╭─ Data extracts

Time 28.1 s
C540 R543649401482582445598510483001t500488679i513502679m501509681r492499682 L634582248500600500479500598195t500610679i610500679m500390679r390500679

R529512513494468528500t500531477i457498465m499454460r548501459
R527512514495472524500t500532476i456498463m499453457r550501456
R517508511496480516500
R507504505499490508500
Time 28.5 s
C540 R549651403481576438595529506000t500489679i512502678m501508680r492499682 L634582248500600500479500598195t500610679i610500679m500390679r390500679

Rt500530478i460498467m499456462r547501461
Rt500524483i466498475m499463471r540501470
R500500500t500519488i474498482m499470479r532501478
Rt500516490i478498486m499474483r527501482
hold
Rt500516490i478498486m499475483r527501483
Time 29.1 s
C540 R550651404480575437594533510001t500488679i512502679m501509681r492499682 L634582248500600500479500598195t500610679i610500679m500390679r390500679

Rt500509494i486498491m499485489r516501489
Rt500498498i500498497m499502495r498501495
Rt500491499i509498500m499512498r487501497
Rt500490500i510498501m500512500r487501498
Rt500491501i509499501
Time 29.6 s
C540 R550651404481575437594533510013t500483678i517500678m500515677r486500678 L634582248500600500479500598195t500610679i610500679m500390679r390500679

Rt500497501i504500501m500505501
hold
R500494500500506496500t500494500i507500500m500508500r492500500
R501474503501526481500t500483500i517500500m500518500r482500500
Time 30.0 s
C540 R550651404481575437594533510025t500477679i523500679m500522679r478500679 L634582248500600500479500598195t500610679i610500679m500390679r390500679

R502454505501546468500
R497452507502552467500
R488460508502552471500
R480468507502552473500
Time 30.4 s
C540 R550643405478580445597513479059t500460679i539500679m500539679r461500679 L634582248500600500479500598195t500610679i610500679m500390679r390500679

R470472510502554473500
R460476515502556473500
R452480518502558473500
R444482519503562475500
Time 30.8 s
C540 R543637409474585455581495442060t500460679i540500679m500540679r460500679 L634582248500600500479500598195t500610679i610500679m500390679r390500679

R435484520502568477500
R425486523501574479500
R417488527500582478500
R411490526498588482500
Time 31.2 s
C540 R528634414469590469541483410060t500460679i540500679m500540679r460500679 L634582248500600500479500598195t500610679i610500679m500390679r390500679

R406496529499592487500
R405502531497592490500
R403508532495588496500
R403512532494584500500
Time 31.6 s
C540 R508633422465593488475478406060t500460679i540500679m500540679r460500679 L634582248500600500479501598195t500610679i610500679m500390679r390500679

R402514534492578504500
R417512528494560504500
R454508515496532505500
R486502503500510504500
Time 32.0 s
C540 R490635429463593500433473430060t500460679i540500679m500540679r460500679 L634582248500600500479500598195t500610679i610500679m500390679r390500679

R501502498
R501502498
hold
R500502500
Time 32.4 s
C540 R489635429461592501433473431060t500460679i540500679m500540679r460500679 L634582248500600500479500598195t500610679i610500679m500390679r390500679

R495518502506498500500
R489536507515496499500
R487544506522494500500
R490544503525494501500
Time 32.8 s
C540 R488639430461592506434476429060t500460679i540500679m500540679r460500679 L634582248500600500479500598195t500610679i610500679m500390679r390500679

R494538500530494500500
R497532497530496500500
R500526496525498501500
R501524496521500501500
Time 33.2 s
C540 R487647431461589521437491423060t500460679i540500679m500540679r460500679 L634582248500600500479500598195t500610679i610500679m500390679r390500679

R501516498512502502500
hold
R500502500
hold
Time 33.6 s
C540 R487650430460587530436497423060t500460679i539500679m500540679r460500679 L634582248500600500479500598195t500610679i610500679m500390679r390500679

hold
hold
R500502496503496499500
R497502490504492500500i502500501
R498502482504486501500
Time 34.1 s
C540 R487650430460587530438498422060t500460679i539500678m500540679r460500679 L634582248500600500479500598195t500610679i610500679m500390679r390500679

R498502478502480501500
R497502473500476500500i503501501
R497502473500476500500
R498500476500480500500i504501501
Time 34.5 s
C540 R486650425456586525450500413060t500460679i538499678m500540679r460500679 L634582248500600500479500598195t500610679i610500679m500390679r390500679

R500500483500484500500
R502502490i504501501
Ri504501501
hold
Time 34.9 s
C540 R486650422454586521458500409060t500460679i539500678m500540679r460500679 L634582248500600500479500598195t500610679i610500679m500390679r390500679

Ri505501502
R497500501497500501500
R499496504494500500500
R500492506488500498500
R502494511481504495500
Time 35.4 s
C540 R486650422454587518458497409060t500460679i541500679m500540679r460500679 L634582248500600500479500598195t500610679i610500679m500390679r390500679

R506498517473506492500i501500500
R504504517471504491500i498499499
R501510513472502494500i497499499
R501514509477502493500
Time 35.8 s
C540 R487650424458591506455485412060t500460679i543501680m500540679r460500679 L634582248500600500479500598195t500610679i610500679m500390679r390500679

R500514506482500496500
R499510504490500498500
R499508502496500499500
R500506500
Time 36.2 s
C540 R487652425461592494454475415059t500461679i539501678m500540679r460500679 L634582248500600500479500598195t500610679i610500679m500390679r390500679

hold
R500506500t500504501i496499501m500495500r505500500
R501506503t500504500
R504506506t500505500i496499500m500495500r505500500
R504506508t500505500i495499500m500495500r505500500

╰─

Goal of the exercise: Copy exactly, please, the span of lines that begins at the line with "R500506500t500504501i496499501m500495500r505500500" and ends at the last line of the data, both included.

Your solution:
R500506500t500504501i496499501m500495500r505500500
R501506503t500504500
R504506506t500505500i496499500m500495500r505500500
R504506508t500505500i495499500m500495500r505500500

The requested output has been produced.